= Tapir Mountain Nature Reserve =

Protected area in Belize

Tapir Mountain Nature Reserve is a protected area in Belize, Central America. It falls under category (Ia) of the International Union for Conservation of Nature protected areas categories. It is managed by the Belize Forest Department and co-managed by the Belize Karst Habitat Conservation.

== About Tapir Mountain Nature Reserve ==
Tapir Mountain Nature Reserve (TMNR), Belize's very first nature reserve, comprises 6,286 acres of pristine lowland tropical evergreen forest on limestone (karstic) soils.
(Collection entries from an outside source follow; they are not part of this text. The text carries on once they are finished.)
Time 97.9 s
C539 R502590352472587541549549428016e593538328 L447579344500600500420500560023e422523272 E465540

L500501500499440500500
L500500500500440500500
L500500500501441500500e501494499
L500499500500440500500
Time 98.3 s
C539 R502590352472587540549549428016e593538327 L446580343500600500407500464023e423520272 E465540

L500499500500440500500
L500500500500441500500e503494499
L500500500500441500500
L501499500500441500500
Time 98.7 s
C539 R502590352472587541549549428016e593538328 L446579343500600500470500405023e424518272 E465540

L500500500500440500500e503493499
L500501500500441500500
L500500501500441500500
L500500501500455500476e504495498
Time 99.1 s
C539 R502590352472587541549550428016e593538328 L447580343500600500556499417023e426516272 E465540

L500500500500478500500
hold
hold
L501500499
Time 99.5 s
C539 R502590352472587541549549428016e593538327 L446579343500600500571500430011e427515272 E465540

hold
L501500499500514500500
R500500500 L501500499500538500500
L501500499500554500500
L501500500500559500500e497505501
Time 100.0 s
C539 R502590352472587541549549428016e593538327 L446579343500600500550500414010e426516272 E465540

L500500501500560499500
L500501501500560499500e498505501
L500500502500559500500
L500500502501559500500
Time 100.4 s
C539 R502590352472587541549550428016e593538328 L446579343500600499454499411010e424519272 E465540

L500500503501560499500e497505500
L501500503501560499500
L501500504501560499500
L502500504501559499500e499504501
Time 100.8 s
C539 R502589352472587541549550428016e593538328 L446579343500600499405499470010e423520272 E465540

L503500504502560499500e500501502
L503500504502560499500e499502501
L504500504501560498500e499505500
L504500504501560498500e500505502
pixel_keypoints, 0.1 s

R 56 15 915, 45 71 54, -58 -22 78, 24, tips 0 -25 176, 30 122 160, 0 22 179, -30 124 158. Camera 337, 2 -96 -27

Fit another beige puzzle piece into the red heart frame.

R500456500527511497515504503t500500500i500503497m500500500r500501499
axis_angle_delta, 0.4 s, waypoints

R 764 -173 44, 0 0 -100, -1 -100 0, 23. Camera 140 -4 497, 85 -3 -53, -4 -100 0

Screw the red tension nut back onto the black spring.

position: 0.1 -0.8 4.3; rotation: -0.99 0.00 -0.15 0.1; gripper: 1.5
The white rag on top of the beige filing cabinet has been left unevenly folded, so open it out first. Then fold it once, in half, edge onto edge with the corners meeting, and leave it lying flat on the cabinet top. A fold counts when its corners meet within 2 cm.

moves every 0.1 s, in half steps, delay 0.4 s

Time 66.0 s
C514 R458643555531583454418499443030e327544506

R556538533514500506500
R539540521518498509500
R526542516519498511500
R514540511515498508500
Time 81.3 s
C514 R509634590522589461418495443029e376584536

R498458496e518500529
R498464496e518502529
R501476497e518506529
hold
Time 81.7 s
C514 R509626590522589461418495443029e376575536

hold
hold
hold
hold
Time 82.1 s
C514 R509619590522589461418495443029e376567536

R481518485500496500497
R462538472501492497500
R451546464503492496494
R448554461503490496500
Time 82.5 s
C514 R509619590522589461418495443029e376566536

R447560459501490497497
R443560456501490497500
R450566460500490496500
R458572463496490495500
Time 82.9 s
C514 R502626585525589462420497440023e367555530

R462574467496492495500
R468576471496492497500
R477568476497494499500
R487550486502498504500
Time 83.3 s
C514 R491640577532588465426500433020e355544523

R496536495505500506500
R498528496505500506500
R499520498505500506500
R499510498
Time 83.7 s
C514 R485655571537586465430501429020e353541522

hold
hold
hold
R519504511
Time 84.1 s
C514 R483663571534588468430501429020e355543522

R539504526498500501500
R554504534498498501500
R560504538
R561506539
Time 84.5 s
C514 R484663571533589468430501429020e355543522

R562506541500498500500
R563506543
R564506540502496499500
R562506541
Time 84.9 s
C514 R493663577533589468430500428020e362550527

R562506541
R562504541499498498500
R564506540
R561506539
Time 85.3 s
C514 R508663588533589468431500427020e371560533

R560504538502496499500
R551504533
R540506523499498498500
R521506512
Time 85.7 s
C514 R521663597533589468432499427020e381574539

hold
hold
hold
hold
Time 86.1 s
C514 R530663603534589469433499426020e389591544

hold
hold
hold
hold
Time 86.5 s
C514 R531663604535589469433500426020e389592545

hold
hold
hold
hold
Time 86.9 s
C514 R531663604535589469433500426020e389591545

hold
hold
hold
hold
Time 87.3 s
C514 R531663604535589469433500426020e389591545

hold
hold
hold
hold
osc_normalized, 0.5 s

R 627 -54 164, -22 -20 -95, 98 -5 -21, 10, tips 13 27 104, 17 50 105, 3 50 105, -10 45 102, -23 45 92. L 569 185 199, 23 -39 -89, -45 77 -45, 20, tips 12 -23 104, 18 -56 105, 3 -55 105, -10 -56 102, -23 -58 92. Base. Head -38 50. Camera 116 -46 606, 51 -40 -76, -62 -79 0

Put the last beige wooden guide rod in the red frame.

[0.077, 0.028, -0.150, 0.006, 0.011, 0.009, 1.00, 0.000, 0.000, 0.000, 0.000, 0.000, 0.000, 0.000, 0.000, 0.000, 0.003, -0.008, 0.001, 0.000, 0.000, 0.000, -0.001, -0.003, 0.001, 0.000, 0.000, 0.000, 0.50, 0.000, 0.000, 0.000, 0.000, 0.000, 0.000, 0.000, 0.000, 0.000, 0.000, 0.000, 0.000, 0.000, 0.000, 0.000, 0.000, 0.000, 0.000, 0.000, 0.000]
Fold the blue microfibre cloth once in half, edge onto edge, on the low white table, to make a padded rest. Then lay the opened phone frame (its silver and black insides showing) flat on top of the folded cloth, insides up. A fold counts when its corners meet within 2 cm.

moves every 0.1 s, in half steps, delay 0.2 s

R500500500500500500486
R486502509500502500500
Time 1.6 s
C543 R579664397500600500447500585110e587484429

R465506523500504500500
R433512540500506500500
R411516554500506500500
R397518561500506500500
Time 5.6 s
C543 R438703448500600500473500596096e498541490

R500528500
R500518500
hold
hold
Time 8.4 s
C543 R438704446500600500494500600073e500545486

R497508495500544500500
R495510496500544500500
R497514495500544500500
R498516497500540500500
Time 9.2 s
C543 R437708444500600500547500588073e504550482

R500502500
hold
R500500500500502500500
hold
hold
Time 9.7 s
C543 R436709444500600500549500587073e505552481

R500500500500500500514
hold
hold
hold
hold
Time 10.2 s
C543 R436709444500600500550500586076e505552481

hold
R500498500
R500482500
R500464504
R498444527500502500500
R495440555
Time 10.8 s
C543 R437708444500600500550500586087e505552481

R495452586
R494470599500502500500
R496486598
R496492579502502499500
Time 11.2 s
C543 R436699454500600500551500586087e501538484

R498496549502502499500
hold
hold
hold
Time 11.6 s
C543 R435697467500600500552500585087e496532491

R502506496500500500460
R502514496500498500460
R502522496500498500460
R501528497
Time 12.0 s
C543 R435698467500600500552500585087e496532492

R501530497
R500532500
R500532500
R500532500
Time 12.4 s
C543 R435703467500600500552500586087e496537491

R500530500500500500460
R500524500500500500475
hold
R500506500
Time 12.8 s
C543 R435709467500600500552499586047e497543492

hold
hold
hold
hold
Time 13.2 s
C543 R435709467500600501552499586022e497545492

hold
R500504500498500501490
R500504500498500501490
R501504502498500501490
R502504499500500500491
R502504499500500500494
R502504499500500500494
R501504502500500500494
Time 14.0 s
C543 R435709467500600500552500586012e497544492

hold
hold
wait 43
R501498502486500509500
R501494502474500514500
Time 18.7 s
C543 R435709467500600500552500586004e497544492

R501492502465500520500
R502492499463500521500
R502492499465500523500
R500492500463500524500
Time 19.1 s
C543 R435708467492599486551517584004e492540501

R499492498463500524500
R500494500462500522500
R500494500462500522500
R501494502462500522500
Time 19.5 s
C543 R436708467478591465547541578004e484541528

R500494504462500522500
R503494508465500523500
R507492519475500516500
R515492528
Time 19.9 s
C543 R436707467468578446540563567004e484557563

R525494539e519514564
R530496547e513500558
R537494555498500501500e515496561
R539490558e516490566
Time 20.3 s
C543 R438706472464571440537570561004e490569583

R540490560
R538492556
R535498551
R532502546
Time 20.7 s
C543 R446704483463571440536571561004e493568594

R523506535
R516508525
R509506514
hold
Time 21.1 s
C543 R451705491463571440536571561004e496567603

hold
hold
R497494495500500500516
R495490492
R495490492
Nestled in the lowland foothills below the north-facing escarpment of the Maya Mountains Massif, it is located a mere eight miles southwest of Belmopan, Belize's capital, and five miles south of the Western Highway corridor that connects Belize City with the Guatemalan border. TMNR lies entirely within the Belize River watershed and provides significant protection of the Barton Creek and Roaring Creek sub-watersheds. Barton Creek partially defines TMNR's western boundary and Roaring Creek its eastern boundary. The undisturbed forested landscapes of TMNR drain into these two creeks, providing a significant watershed buffer for the downstream communities of Teakettle, Ontario, and Blackman Eddy. Characteristic landscape features of the reserve's rugged limestone topography include sinkholes and underground streams and caves formed from erosion of the porous karstic layer. Water can be scarce in this karst landscape, especially during the dry months, during which smaller streams that emerge as springs within the hill slopes, retreat underground. Due to reduced rainfall and seasonally dry conditions, forests on limestone tend to have species adapted to drought conditions.

== Communities Adjacent to Tapir Mountain Nature Reserve ==
The primary stakeholder communities of TMNR are located on the Western Highway. These include Teakettle (population: 1,747), Ontario (population: 775) and Blackman Eddy (population: 534). Their primary focus is agricultural activities and employment in the tourism sector. Other communities also considered in the area include Upper and Lower Barton Creek (populations: 380 and 193 respectively) and El Progresso-7 Miles (population: 483). All three are farming communities.

== Biodiversity ==
The forest ecosystems of TMNR support a rich diversity of flora and fauna with perhaps as many as a thousand species of plants (of which only a fraction have been documented to date), at least 55 mammal species, and more than 340 species of birds (and counting). The reserve protects two of Belize's high-risk species – Geoffroy's spider monkey and white-lipped peccary. Three species – Baird's tapir, Geoffroy's spider monkey, and Yucatán black howler Monkey are globally ‘Endangered’ under IUCN classification, and one (White-lipped Peccary) is classified as ‘Vulnerable’. TMNR has also been identified as an important wintering habitat for migratory bird species and as an important forest foraging site for the critically endangered orange-breasted falcon, which nests in the Mountain Pine Ridge three miles to the south.